Manolo Reyes, who resided in the Miami area in the 1950s and 1960s, realized that there were no television news shows aimed at the growing Cuban exile community, especially after the Communist takeover of Cuba by Fidel Castro in the Cuban Revolution.
Despite his limited English, Reyes pitched his idea to the founder of WTVJ, Mitchell Wolfson, and Miami television pioneer Ralph Renick. Renick and Woflson agreed to let Reyes tape a test show. The station had to have the test show critiqued by a University of Miami linguistics professor because no one at WTVJ (Channel 4) spoke Spanish at the time.
Wolfson agreed to broadcast Reyes' Spanish-language news segments. Reyes' first 15-minute news show, News En Español, debuted on August 28, 1960. News En Español aired on weekdays at 6:45 a.m., just before the Skipper Chuck Show, and at 1 a.m., just before the WTVJ's sign-off for the night. Spanish-speaking viewers, especially the Cuban exile community, were delighted by Reyes's news show, despite the difficult viewing times. Conversely, non-Spanish speakers were equally outraged by the broadcast of an all-Spanish show.

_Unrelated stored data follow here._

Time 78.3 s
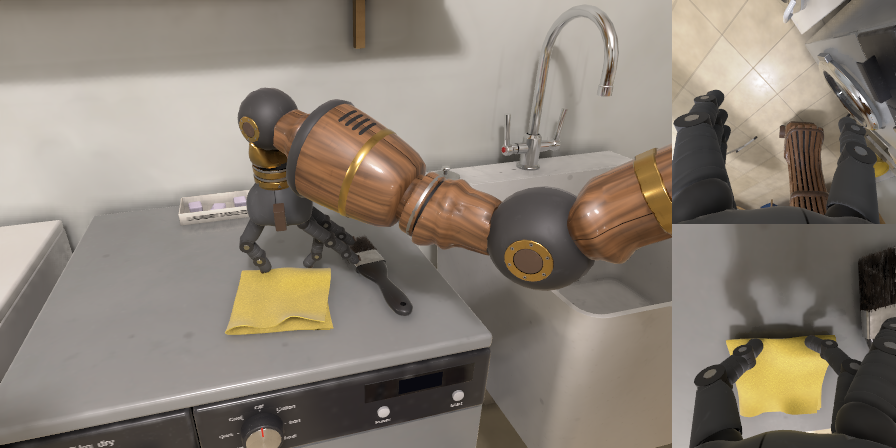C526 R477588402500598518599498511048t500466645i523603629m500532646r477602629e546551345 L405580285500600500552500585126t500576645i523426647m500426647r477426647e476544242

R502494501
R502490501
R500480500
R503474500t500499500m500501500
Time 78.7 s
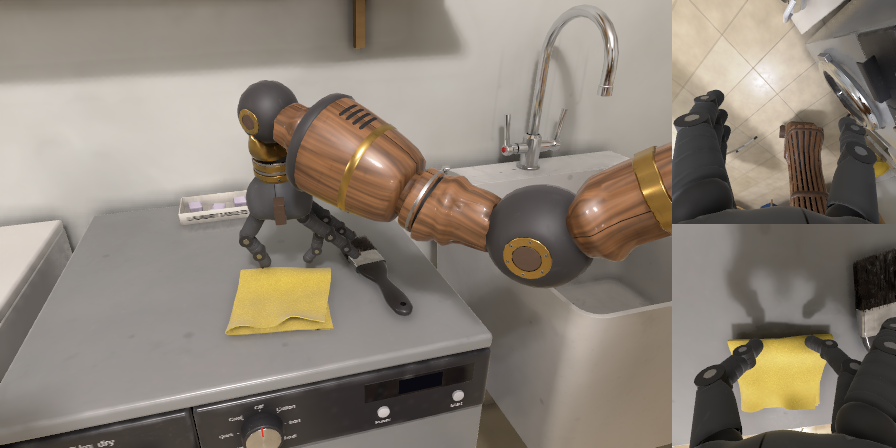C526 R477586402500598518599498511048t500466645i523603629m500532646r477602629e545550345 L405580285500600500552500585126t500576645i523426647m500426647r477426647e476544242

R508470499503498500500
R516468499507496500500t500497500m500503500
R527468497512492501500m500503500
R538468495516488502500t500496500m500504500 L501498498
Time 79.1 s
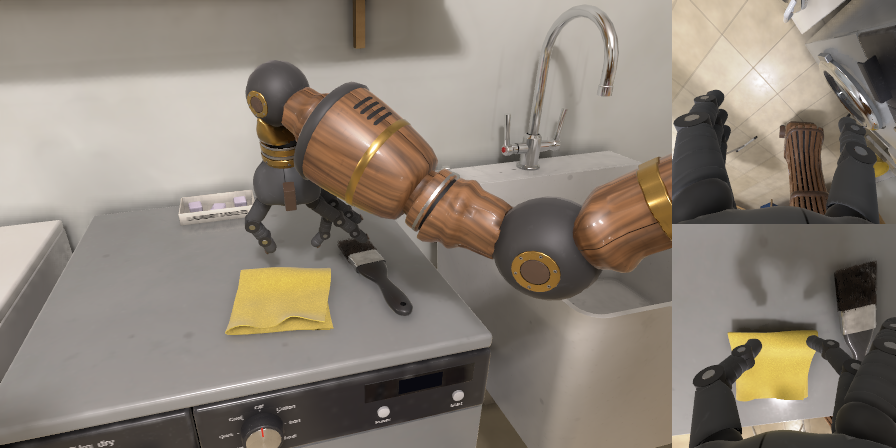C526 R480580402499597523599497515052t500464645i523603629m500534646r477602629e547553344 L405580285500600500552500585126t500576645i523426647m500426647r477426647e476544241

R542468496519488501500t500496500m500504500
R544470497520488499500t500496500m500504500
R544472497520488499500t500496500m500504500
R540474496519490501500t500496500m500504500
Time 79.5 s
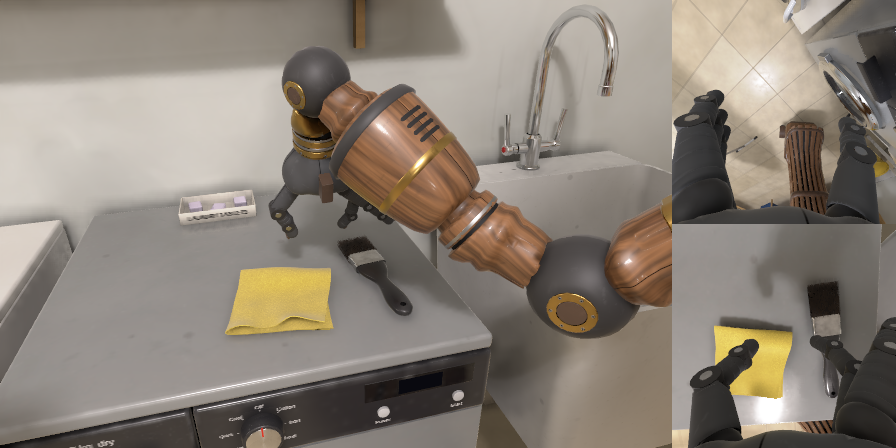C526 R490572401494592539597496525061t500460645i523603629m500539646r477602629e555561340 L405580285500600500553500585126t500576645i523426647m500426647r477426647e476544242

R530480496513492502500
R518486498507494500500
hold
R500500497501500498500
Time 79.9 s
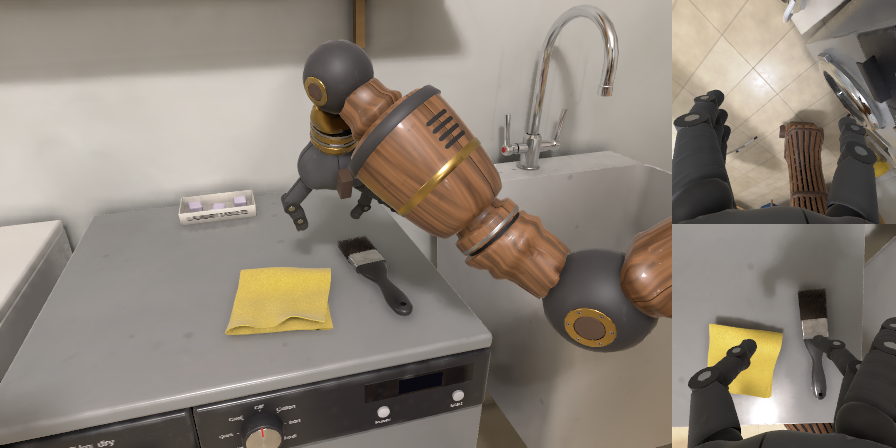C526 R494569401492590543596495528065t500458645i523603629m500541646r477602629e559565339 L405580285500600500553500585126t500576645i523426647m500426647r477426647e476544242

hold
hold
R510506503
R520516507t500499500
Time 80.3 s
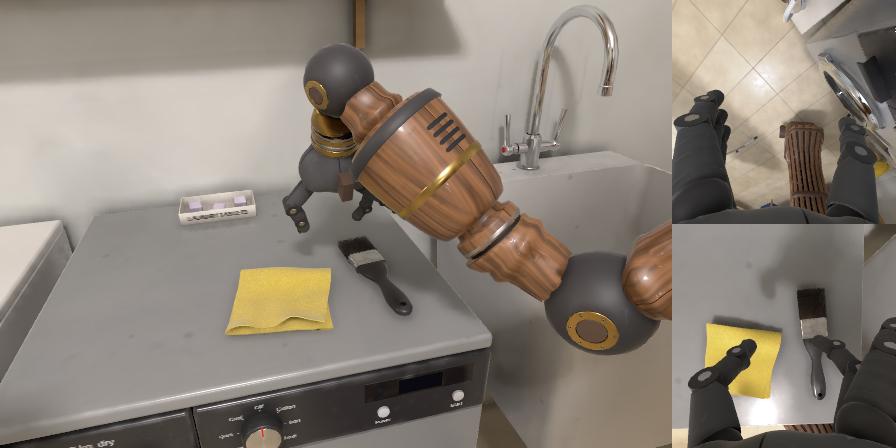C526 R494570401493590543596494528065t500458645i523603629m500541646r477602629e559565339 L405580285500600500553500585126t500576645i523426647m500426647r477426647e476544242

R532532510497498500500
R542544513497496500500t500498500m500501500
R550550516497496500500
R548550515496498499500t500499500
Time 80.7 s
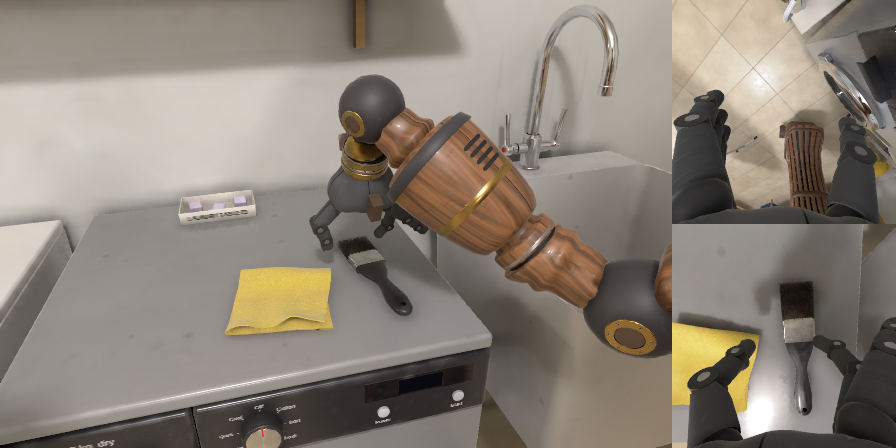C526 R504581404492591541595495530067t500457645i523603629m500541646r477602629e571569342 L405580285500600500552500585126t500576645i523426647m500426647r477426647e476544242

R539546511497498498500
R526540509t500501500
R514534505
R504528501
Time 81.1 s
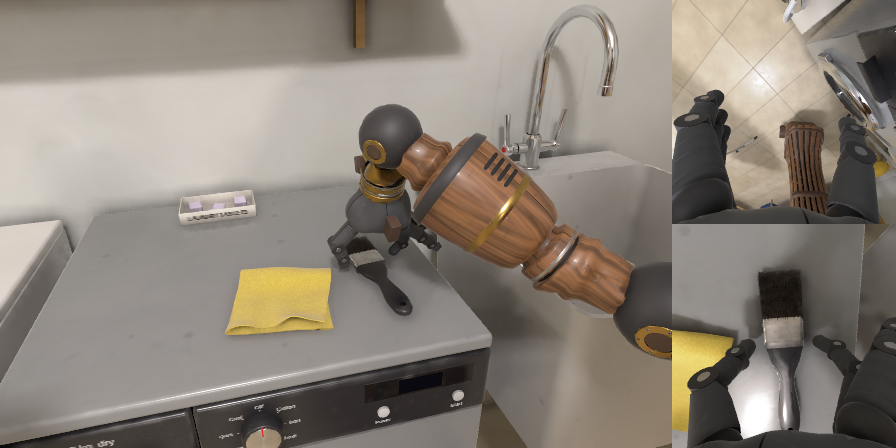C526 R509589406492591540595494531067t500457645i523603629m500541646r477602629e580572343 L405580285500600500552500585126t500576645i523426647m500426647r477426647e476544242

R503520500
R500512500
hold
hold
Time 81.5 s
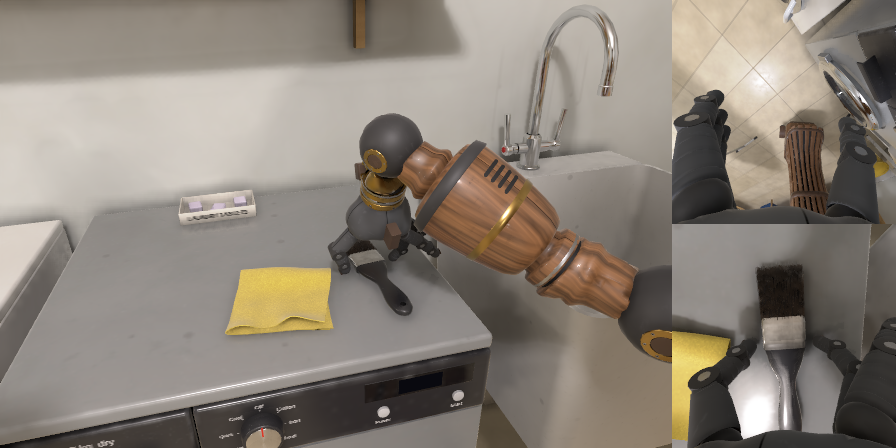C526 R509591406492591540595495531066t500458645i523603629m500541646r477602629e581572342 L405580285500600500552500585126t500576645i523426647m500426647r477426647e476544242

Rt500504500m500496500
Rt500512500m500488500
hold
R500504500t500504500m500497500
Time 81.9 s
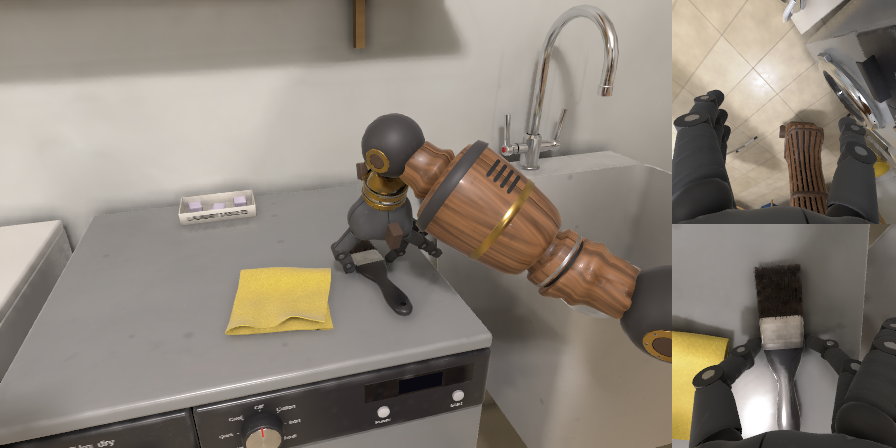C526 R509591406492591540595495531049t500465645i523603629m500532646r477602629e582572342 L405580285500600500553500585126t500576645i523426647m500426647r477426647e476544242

Reyes' newscast was so popular that it was gradually expanded. His initial assignments for the station usually involved coverage of Miami's arriving Cuban refugees. Reyes remained at WTVJ for 19 years and was promoted to the station's Latin America news editor. Reyes also became a regular contributor on the WTVJ's well-known English-language show The Ralph Renick Report. He also began contributing nationally on Walter Cronkite's CBS Evening News.
He left television after 19 years. He obtained a second law degree from the University of Miami before becoming an executive director at Mercy Hospital in Miami. He remained at that position for nearly 20 years until his retirement in 2005.
Reyes was honored for his pioneering work in television by the Miami Chapter of the National Academy of Television Arts and Sciences in 1991.